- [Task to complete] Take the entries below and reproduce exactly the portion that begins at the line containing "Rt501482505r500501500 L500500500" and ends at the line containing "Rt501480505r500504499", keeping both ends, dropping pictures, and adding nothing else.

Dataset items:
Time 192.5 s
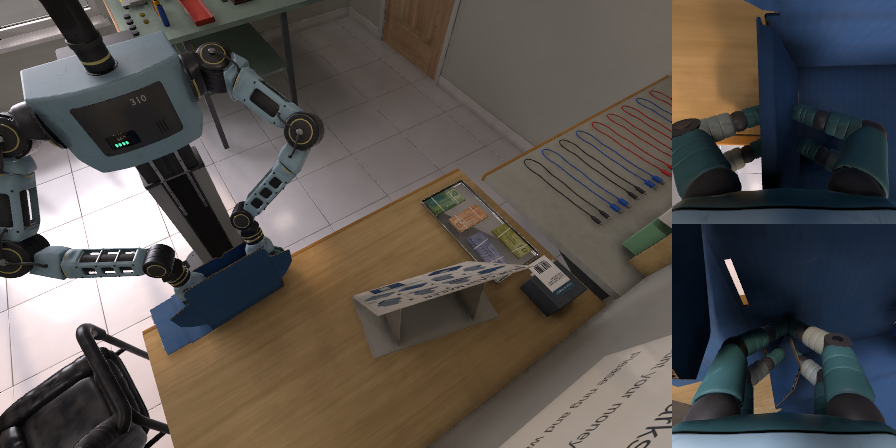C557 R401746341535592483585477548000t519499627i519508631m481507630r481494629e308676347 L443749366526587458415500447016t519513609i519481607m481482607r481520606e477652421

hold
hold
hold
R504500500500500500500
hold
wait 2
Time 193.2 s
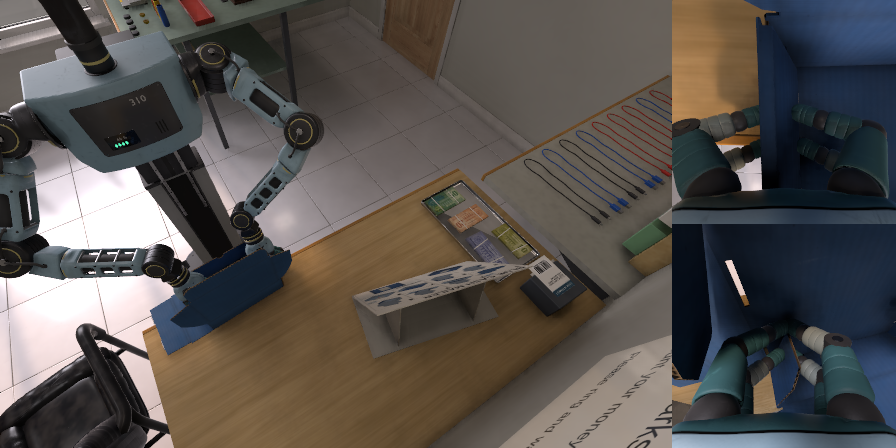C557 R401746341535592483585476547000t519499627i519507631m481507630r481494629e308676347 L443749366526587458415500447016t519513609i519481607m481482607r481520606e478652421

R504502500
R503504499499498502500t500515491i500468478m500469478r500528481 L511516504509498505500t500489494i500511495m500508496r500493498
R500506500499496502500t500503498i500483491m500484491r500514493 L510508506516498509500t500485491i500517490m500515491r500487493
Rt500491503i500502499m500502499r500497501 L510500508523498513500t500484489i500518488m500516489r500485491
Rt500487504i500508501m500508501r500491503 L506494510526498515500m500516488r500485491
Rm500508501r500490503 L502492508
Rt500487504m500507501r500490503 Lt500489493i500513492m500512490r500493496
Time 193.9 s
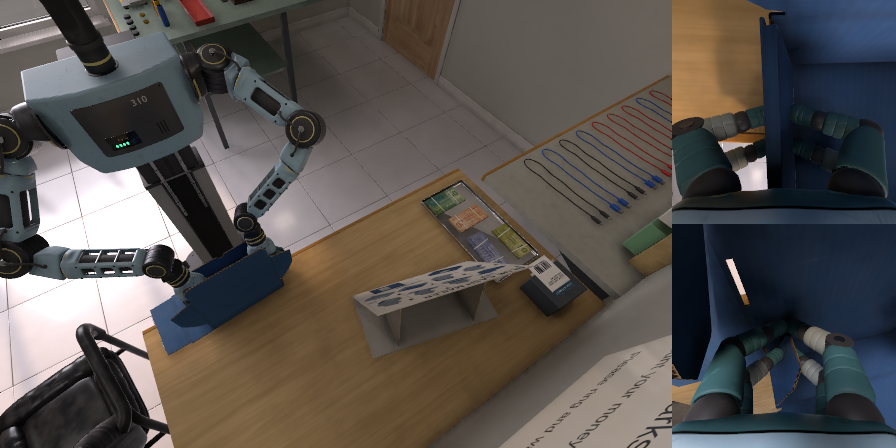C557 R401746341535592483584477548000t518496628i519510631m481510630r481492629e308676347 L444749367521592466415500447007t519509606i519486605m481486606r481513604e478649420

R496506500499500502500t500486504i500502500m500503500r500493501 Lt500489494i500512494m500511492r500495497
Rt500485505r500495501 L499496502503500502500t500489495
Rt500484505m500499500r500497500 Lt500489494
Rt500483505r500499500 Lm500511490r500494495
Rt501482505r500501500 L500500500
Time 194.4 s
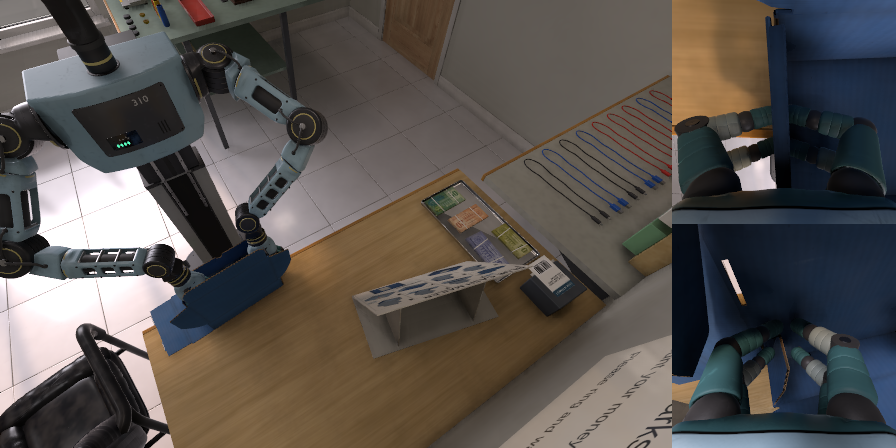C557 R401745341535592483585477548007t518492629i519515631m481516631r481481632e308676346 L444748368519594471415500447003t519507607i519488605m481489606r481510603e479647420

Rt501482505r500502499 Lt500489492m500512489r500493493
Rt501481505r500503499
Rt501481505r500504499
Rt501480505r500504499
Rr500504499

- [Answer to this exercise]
Rt501482505r500501500 L500500500
Time 194.4 s
C557 R401745341535592483585477548007t518492629i519515631m481516631r481481632e308676346 L444748368519594471415500447003t519507607i519488605m481489606r481510603e479647420

Rt501482505r500502499 Lt500489492m500512489r500493493
Rt501481505r500503499
Rt501481505r500504499
Rt501480505r500504499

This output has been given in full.